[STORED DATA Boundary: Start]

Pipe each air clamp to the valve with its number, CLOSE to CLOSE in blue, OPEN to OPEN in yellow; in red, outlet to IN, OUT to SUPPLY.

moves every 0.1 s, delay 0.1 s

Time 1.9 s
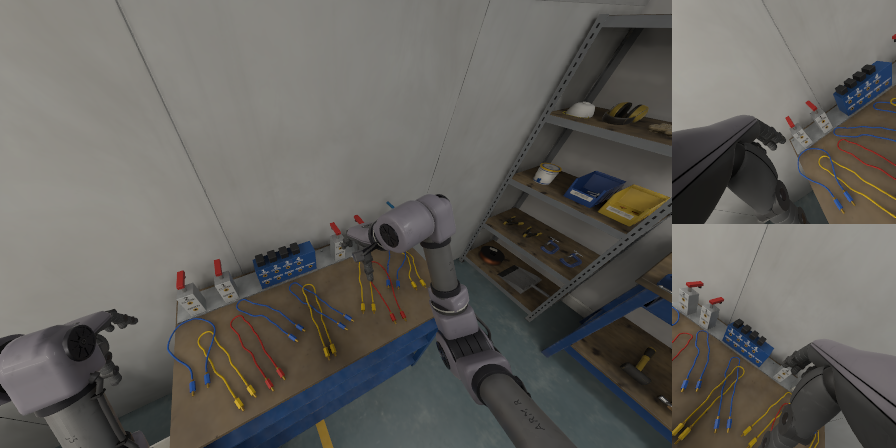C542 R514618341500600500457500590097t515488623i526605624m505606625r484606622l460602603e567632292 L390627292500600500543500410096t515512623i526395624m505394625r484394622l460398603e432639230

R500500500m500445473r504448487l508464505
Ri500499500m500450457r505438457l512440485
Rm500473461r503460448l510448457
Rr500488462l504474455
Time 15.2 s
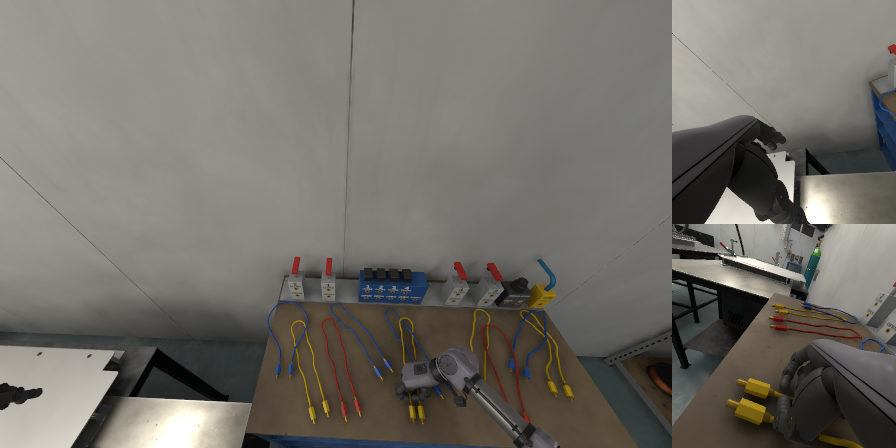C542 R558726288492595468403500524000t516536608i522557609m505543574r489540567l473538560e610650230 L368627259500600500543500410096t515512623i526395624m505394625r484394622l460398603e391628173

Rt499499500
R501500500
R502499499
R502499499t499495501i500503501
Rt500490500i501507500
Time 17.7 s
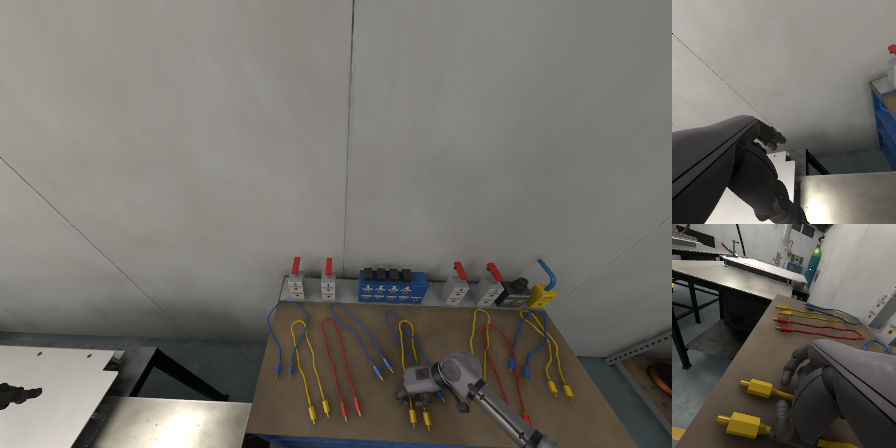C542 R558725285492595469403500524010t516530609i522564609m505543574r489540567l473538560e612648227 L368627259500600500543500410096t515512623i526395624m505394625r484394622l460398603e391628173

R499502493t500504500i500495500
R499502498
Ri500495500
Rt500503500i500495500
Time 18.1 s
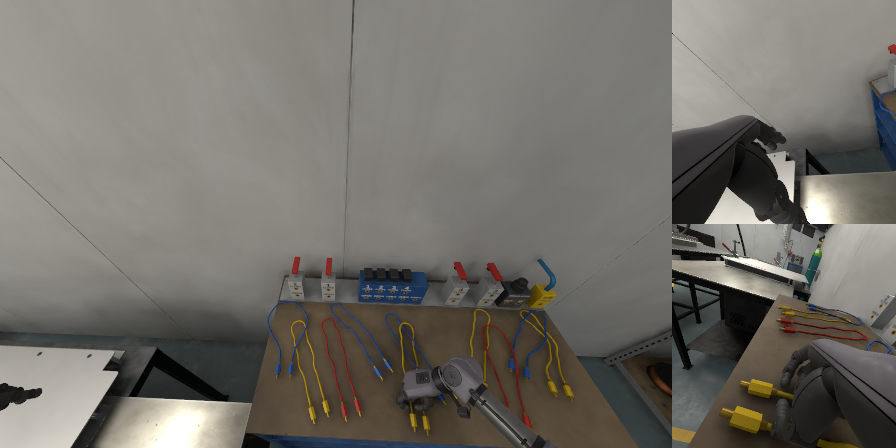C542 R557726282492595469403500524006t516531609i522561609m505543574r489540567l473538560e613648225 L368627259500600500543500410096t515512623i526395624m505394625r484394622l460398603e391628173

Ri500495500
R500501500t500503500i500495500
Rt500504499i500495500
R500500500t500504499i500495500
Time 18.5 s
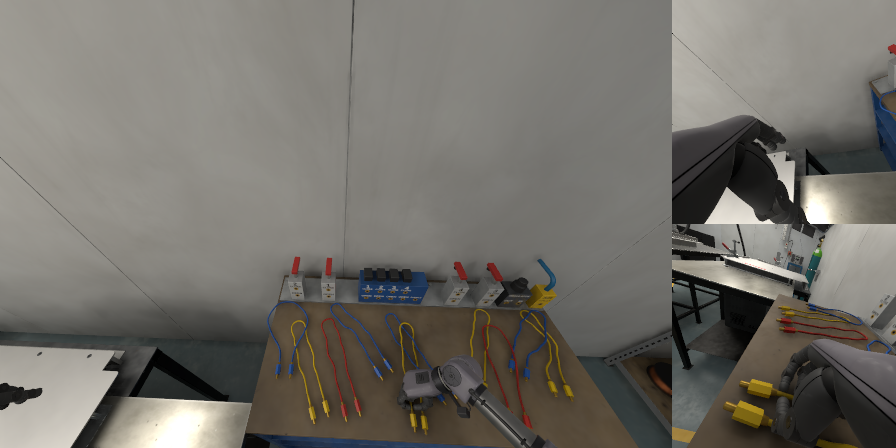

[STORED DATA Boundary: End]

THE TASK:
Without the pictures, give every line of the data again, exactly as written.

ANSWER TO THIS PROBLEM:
Pipe each air clamp to the valve with its number, CLOSE to CLOSE in blue, OPEN to OPEN in yellow; in red, outlet to IN, OUT to SUPPLY.

moves every 0.1 s, delay 0.1 s

Time 1.9 s
C542 R514618341500600500457500590097t515488623i526605624m505606625r484606622l460602603e567632292 L390627292500600500543500410096t515512623i526395624m505394625r484394622l460398603e432639230

R500500500m500445473r504448487l508464505
Ri500499500m500450457r505438457l512440485
Rm500473461r503460448l510448457
Rr500488462l504474455
Time 15.2 s
C542 R558726288492595468403500524000t516536608i522557609m505543574r489540567l473538560e610650230 L368627259500600500543500410096t515512623i526395624m505394625r484394622l460398603e391628173

Rt499499500
R501500500
R502499499
R502499499t499495501i500503501
Rt500490500i501507500
Time 17.7 s
C542 R558725285492595469403500524010t516530609i522564609m505543574r489540567l473538560e612648227 L368627259500600500543500410096t515512623i526395624m505394625r484394622l460398603e391628173

R499502493t500504500i500495500
R499502498
Ri500495500
Rt500503500i500495500
Time 18.1 s
C542 R557726282492595469403500524006t516531609i522561609m505543574r489540567l473538560e613648225 L368627259500600500543500410096t515512623i526395624m505394625r484394622l460398603e391628173

Ri500495500
R500501500t500503500i500495500
Rt500504499i500495500
R500500500t500504499i500495500
Time 18.5 s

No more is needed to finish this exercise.